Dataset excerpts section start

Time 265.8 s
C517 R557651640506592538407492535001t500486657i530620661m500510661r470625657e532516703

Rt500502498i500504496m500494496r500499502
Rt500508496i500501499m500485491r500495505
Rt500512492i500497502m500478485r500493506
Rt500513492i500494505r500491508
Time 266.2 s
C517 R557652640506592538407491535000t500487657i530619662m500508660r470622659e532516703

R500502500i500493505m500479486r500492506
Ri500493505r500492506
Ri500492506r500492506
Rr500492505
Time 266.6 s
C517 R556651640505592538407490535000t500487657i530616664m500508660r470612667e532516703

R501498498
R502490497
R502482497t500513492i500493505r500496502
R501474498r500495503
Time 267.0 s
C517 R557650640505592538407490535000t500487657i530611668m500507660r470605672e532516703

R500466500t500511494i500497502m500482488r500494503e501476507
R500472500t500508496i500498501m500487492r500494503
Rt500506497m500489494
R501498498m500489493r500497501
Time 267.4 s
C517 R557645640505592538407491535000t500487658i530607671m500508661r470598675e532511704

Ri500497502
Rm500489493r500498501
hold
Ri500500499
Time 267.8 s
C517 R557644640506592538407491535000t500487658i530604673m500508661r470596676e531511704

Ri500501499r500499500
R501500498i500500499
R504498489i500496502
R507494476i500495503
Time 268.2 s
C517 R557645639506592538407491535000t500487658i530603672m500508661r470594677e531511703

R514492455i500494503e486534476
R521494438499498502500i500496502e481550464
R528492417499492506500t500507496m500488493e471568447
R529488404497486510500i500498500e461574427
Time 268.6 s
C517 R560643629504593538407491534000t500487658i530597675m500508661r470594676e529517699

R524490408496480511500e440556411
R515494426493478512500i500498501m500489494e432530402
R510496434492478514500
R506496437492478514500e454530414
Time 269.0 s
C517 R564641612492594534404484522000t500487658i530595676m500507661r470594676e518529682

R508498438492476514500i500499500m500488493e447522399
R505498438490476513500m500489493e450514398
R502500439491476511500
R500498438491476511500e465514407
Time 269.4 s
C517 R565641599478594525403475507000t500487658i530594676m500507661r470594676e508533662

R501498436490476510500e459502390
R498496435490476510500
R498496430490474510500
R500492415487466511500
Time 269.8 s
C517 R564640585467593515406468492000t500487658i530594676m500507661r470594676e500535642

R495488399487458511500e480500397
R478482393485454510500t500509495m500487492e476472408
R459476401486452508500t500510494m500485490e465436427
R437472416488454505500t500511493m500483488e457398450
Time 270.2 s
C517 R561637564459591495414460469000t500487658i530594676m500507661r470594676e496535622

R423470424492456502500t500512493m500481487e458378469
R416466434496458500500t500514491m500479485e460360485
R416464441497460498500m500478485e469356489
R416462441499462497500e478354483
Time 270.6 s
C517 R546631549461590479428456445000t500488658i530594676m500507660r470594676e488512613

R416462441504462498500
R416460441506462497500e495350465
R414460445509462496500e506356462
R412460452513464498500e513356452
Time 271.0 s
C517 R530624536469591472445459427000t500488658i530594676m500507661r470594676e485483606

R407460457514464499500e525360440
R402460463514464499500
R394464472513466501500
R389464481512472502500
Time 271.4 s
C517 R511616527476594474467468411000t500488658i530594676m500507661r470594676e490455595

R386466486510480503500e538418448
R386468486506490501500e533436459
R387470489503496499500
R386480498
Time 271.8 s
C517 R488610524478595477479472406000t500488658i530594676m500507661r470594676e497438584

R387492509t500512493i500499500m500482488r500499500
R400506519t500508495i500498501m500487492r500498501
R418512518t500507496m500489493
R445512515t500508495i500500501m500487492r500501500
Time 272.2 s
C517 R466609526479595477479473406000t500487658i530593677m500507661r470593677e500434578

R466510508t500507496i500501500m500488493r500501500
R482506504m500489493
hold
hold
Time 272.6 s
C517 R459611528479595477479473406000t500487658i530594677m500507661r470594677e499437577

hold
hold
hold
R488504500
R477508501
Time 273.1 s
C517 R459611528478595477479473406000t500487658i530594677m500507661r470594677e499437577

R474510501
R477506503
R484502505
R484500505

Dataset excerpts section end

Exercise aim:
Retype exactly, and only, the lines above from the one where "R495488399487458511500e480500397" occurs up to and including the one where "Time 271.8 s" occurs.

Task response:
R495488399487458511500e480500397
R478482393485454510500t500509495m500487492e476472408
R459476401486452508500t500510494m500485490e465436427
R437472416488454505500t500511493m500483488e457398450
Time 270.2 s
C517 R561637564459591495414460469000t500487658i530594676m500507661r470594676e496535622

R423470424492456502500t500512493m500481487e458378469
R416466434496458500500t500514491m500479485e460360485
R416464441497460498500m500478485e469356489
R416462441499462497500e478354483
Time 270.6 s
C517 R546631549461590479428456445000t500488658i530594676m500507660r470594676e488512613

R416462441504462498500
R416460441506462497500e495350465
R414460445509462496500e506356462
R412460452513464498500e513356452
Time 271.0 s
C517 R530624536469591472445459427000t500488658i530594676m500507661r470594676e485483606

R407460457514464499500e525360440
R402460463514464499500
R394464472513466501500
R389464481512472502500
Time 271.4 s
C517 R511616527476594474467468411000t500488658i530594676m500507661r470594676e490455595

R386466486510480503500e538418448
R386468486506490501500e533436459
R387470489503496499500
R386480498
Time 271.8 s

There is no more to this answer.